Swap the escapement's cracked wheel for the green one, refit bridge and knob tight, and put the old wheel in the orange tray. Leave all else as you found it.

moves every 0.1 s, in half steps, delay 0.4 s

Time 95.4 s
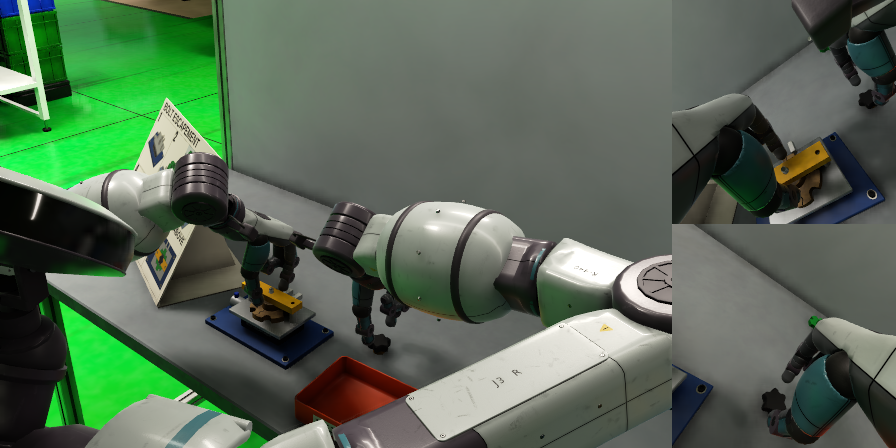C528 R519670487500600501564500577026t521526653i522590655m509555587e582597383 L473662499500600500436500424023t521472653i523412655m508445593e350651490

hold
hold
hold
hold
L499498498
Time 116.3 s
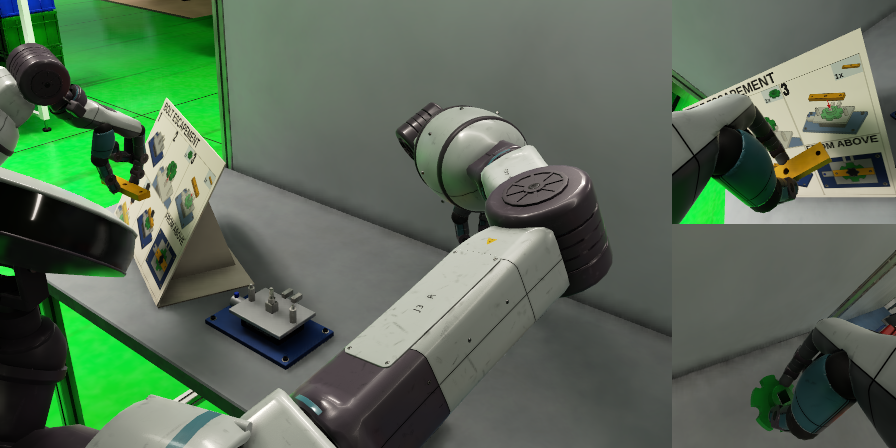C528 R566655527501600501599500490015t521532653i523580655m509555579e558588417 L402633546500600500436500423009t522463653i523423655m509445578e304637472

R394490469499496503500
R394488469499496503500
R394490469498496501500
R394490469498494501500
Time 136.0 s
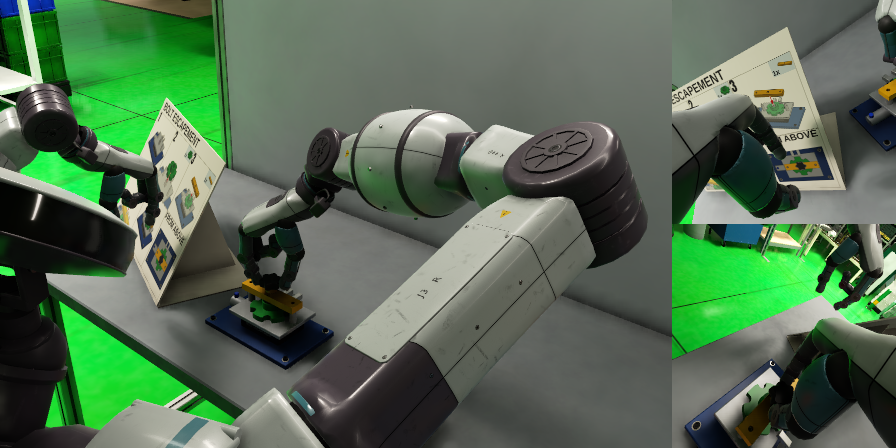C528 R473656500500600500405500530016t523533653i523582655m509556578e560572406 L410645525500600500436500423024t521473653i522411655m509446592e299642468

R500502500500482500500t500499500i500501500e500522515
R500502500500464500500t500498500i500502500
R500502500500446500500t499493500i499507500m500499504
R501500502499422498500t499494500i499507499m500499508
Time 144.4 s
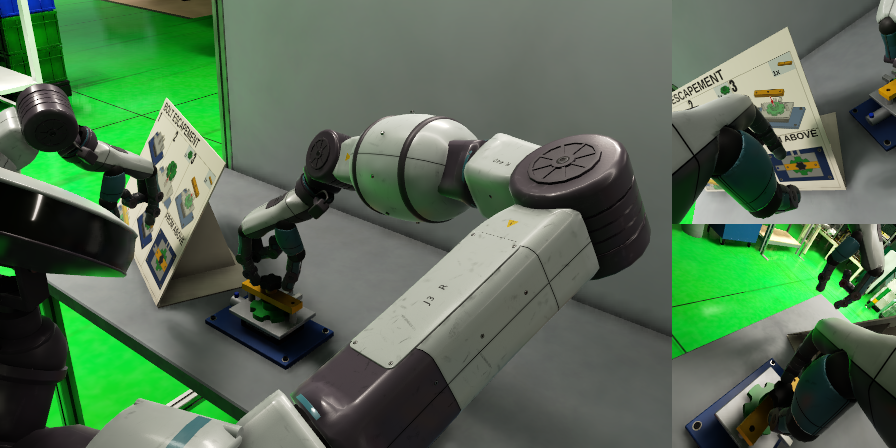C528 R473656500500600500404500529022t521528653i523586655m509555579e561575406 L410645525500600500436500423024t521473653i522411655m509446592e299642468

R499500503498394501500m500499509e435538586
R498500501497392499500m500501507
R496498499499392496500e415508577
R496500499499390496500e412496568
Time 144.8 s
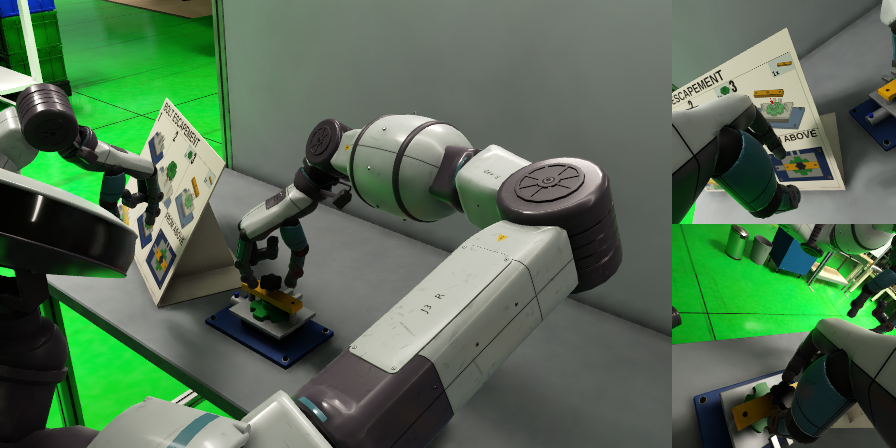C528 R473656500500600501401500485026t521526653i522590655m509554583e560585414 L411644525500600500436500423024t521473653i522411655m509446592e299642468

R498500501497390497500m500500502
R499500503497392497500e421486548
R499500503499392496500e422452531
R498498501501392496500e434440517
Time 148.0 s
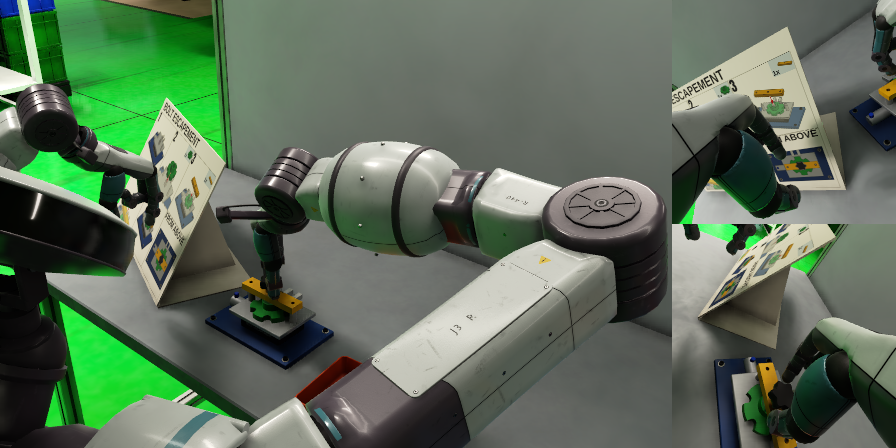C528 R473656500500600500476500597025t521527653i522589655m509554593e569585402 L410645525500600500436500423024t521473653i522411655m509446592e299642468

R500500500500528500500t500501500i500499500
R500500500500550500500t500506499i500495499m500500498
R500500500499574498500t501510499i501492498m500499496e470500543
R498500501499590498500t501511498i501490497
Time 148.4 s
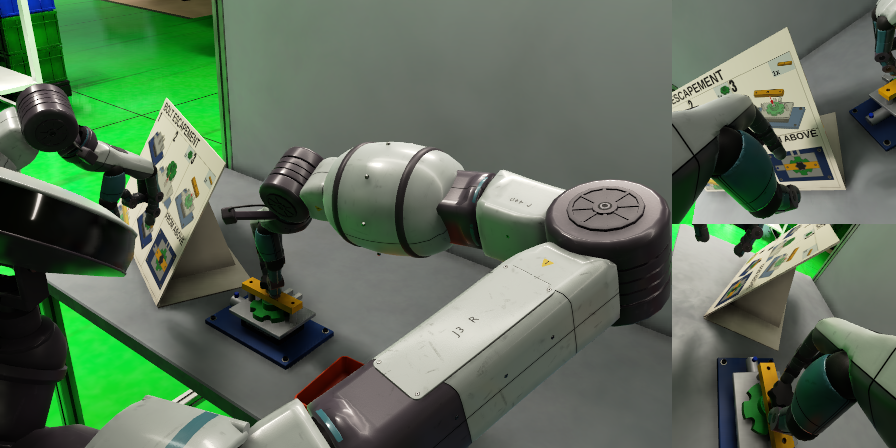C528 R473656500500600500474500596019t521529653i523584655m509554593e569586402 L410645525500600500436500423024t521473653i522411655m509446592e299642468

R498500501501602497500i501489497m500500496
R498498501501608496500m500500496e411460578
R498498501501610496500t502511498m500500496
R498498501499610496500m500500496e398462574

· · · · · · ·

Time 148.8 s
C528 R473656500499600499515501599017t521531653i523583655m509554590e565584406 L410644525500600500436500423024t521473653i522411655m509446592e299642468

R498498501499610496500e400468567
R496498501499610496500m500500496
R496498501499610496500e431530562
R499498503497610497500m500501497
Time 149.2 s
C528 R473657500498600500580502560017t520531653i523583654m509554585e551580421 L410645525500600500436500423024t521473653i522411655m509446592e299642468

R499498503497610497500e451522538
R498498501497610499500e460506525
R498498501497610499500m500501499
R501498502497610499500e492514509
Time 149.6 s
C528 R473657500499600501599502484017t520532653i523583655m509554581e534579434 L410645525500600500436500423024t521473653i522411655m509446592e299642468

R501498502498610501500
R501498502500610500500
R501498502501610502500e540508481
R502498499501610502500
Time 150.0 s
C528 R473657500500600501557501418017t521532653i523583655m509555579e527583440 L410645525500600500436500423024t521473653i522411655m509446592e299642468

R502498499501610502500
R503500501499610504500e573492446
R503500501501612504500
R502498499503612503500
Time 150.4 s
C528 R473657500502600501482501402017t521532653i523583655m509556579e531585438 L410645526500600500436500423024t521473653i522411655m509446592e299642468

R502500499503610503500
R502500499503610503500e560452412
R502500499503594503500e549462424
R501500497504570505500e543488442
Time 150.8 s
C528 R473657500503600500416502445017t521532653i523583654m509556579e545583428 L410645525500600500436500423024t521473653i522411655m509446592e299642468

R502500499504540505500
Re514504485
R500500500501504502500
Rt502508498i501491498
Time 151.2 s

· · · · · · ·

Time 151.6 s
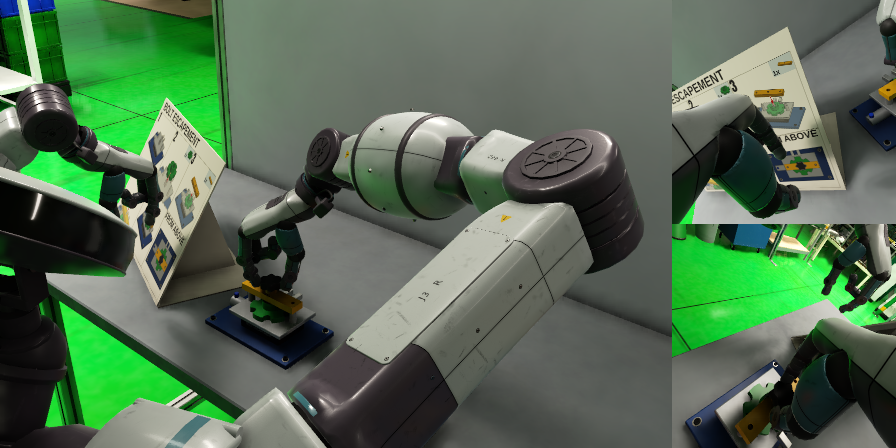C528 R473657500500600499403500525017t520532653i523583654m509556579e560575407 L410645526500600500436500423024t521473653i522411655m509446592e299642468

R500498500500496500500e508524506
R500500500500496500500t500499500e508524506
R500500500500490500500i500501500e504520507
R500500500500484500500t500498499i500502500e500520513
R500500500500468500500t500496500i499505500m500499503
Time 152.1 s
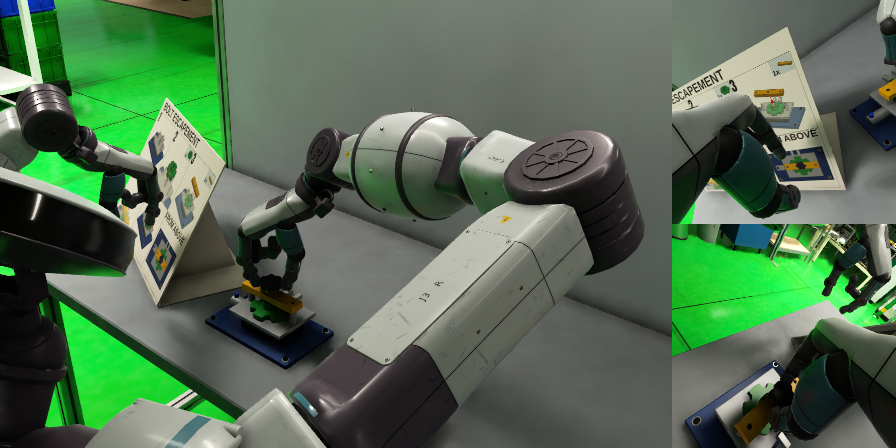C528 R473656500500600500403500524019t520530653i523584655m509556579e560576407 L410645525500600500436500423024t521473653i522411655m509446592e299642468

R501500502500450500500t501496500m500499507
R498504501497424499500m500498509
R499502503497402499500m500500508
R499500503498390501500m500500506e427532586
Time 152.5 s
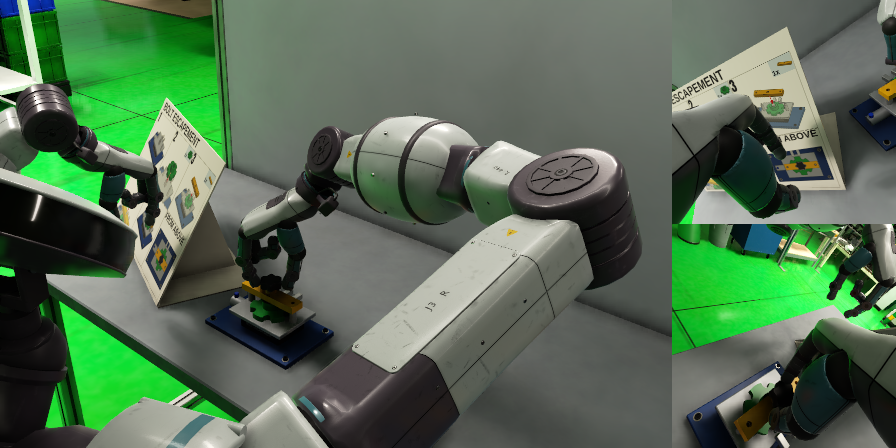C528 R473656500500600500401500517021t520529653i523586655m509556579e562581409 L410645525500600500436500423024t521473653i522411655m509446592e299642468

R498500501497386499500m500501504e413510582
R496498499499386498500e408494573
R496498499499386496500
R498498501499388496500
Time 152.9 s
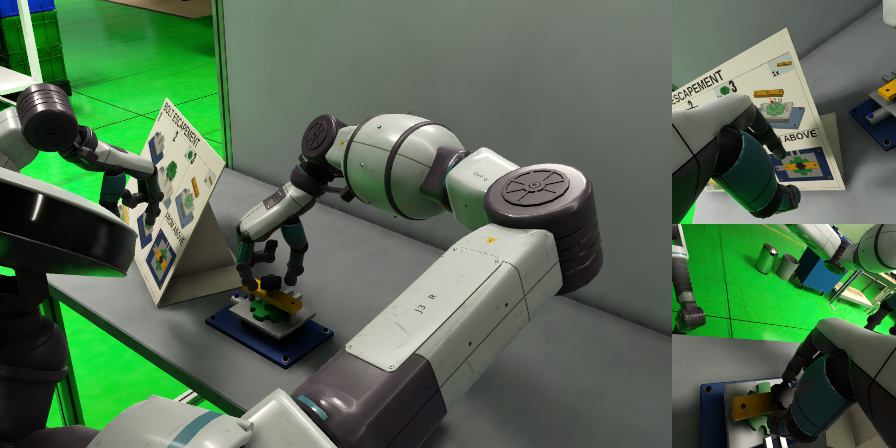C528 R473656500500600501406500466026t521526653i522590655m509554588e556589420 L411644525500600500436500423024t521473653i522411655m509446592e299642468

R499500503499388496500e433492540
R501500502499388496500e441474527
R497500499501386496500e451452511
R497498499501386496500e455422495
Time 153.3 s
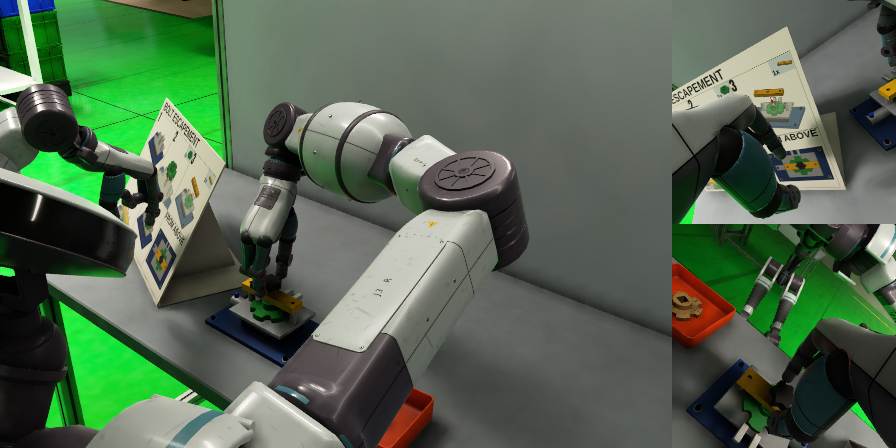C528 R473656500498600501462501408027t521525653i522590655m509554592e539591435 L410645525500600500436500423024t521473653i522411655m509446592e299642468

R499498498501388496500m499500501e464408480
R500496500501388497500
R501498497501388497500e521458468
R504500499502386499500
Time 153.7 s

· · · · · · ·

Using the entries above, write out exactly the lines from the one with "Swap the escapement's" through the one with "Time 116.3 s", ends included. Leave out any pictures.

Swap the escapement's cracked wheel for the green one, refit bridge and knob tight, and put the old wheel in the orange tray. Leave all else as you found it.

moves every 0.1 s, in half steps, delay 0.4 s

Time 95.4 s
C528 R519670487500600501564500577026t521526653i522590655m509555587e582597383 L473662499500600500436500424023t521472653i523412655m508445593e350651490

hold
hold
hold
hold
L499498498
Time 116.3 s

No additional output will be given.